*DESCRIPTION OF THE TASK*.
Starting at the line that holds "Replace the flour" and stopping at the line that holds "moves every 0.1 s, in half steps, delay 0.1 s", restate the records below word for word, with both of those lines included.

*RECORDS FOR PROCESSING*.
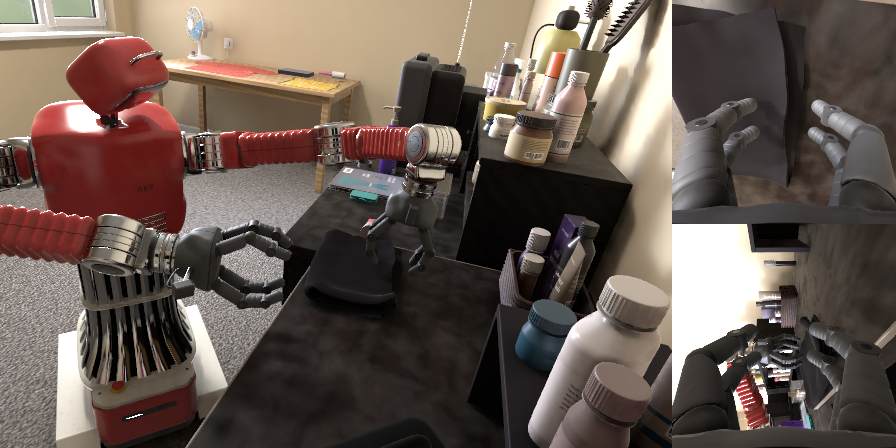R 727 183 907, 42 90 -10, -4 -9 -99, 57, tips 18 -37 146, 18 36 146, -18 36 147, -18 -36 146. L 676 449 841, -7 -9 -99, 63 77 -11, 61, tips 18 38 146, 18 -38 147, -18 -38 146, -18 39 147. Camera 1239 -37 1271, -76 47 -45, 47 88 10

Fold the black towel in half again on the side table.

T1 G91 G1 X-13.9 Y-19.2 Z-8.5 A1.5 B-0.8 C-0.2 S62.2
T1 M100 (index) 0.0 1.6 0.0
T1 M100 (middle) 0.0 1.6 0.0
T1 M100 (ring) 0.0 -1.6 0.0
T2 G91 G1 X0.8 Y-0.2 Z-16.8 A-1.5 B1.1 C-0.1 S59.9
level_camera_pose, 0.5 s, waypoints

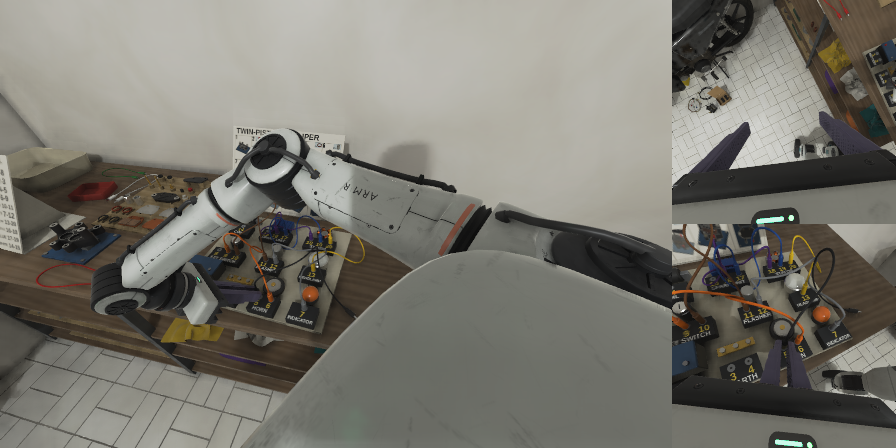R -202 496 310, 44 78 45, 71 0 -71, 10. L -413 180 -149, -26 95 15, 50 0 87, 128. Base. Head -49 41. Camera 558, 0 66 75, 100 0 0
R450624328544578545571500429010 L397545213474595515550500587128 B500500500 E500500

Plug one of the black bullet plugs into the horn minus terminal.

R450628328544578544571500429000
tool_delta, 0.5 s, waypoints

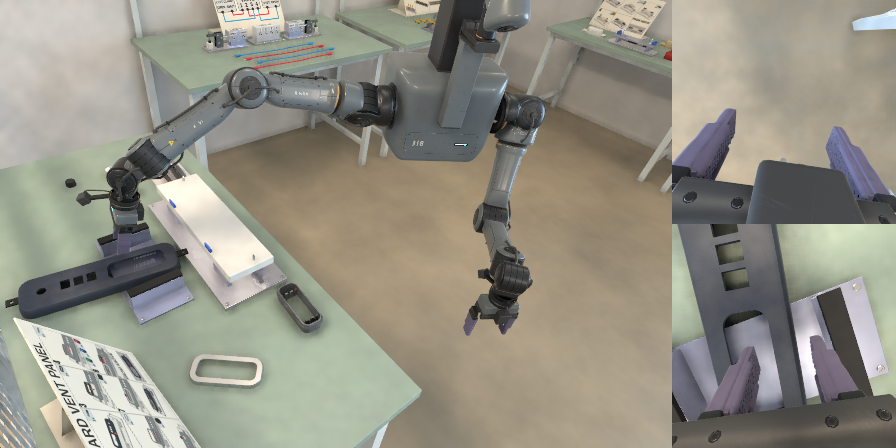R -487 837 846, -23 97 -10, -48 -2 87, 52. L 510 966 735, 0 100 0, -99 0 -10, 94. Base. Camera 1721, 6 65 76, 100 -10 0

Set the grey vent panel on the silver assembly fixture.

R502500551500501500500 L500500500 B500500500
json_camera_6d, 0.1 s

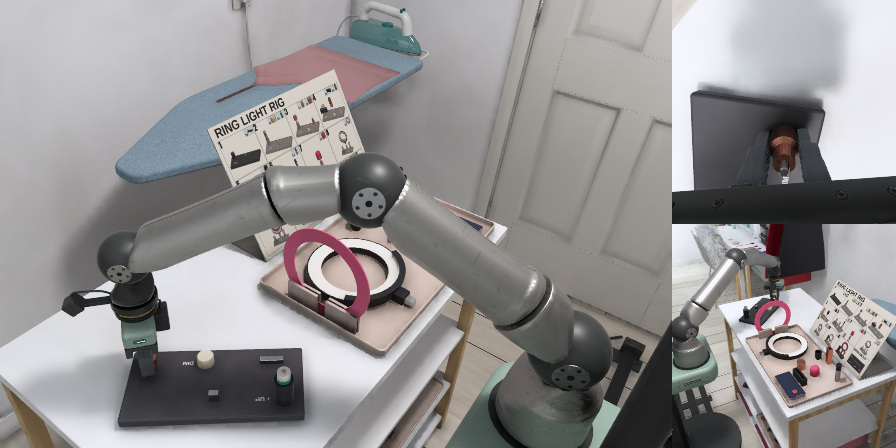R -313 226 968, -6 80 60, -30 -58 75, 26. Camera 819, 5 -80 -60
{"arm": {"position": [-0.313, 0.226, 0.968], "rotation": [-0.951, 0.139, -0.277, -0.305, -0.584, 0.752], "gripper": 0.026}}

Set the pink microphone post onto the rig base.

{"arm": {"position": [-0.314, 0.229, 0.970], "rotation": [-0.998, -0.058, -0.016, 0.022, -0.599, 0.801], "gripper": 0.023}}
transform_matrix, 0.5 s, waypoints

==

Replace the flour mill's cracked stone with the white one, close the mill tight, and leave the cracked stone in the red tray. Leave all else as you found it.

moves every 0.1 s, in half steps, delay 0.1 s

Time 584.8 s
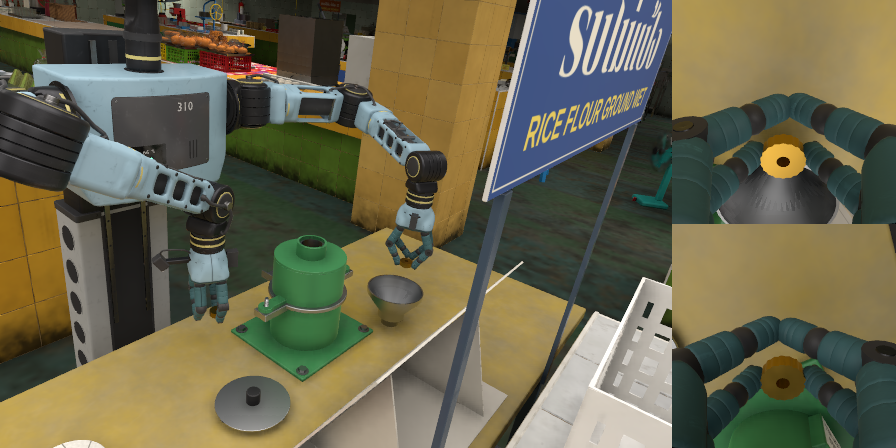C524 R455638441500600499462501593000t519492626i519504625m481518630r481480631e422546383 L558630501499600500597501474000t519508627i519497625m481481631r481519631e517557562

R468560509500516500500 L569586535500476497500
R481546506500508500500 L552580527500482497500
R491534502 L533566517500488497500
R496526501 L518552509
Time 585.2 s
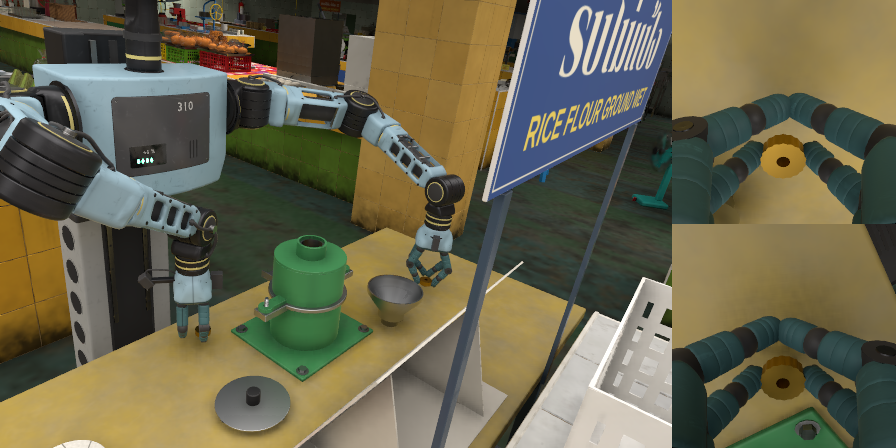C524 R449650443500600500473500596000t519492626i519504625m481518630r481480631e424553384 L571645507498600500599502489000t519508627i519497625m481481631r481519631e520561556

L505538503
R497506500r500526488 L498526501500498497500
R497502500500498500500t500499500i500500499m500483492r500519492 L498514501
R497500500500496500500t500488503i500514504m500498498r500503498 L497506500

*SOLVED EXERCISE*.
Replace the flour mill's cracked stone with the white one, close the mill tight, and leave the cracked stone in the red tray. Leave all else as you found it.

moves every 0.1 s, in half steps, delay 0.1 s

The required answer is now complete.